Vancouver shop Rethink believes guerrilla marketing pays dividends for local advertisers. “We’re using traditional media in non-traditional ways,” declares partner Chris Staples. To publicise the city’s sculpture biennale the agency commissioned large sculptures of a female breast or man’s face for an outdoor site with the tagline “art you can feel”.

 

Similarly, a promotion for the city’s Contemporary Art Gallery involved a wall of 50,000 buttons that passers-by could take.

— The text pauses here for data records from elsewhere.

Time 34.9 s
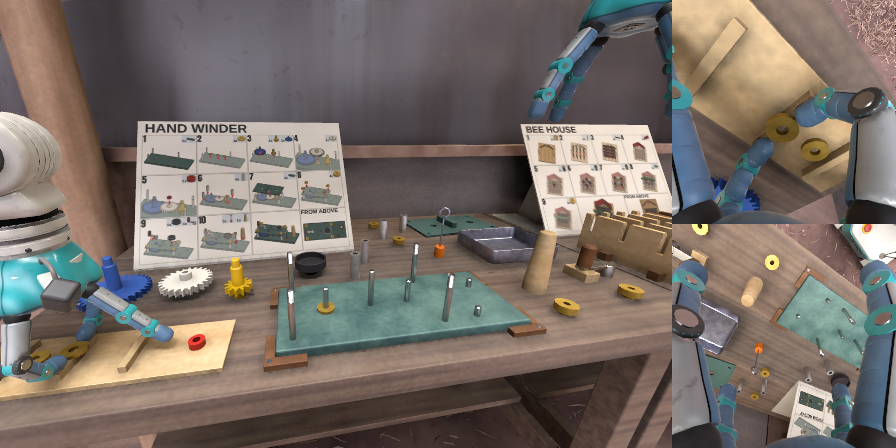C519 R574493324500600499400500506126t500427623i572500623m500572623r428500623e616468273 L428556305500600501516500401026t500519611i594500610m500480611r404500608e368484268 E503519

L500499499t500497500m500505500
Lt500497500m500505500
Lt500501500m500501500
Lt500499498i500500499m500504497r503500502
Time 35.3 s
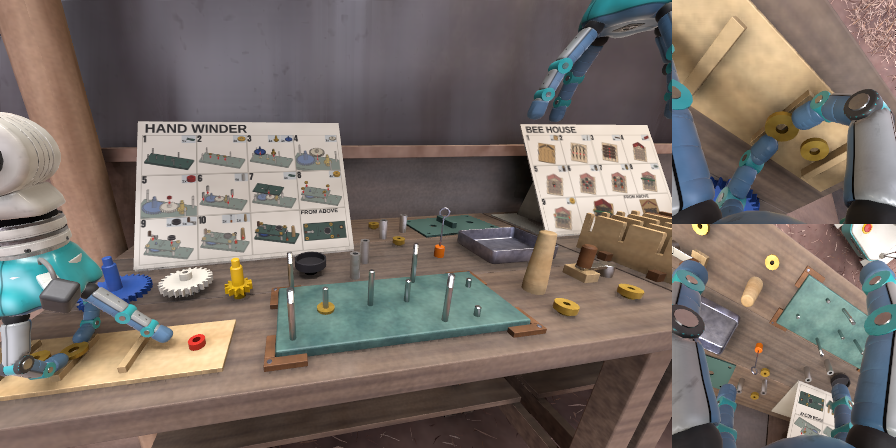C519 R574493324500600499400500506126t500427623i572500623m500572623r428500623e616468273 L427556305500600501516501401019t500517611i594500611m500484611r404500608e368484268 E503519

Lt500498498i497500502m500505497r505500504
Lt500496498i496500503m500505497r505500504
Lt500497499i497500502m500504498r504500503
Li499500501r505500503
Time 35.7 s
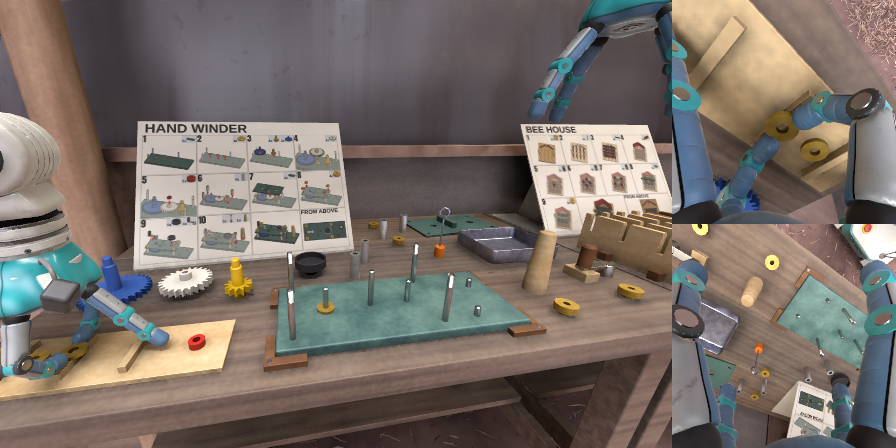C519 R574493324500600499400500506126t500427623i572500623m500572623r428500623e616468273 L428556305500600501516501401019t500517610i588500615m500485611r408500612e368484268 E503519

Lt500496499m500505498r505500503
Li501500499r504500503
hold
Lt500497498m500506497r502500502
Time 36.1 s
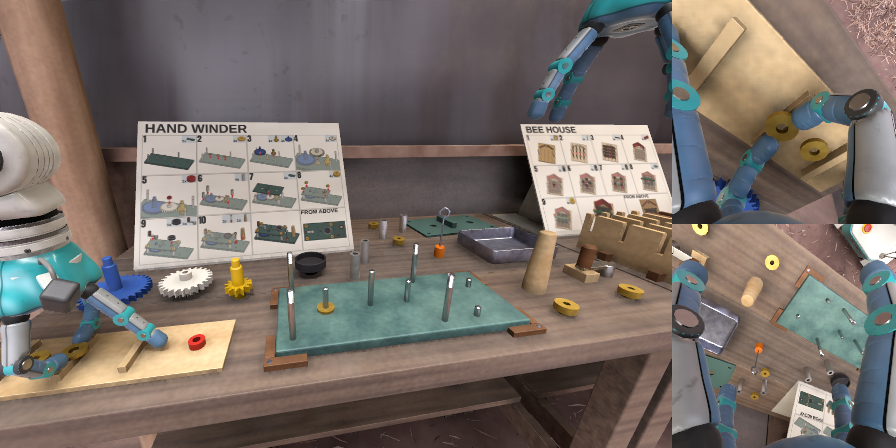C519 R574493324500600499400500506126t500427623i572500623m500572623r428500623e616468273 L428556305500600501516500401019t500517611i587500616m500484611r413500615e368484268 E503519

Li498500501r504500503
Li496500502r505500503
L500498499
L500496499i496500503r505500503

Each button was printed with one of 100 different words that are often used to describe modern art.

 

For a vendor of bullet-proof glass it filled another shelter with a million dollars of fake money and tempted people to grab it by surrounding it with the security glass. “The production cost U$7,000 but the press and TV coverage it received was worth a million dollars,” says Staples.

 

Out-of-home stunts are also a key part of multi-platform campaigns for multinational brands: MindShare targeted business travellers for Cisco with a fully functioning 6ft phone installation at Toronto airport; and Taxi and Cossette linked Nike to the Canadian ice hockey season with a series of massive billboards depicting hockey stars.

 

The bulk of adspend, however, remains in traditional media, a point Media Experts founder Mark Sherman is keen to emphasise.

 

“Agencies use guerrilla tactics as a calling card when the vast majority of their advertising is in traditional formats. While innovative out-of-home is strong and the momentum is certainly with interactive, Canada appears to be no different to the rest of the world in currently putting most store in the 30-second spot,” he says.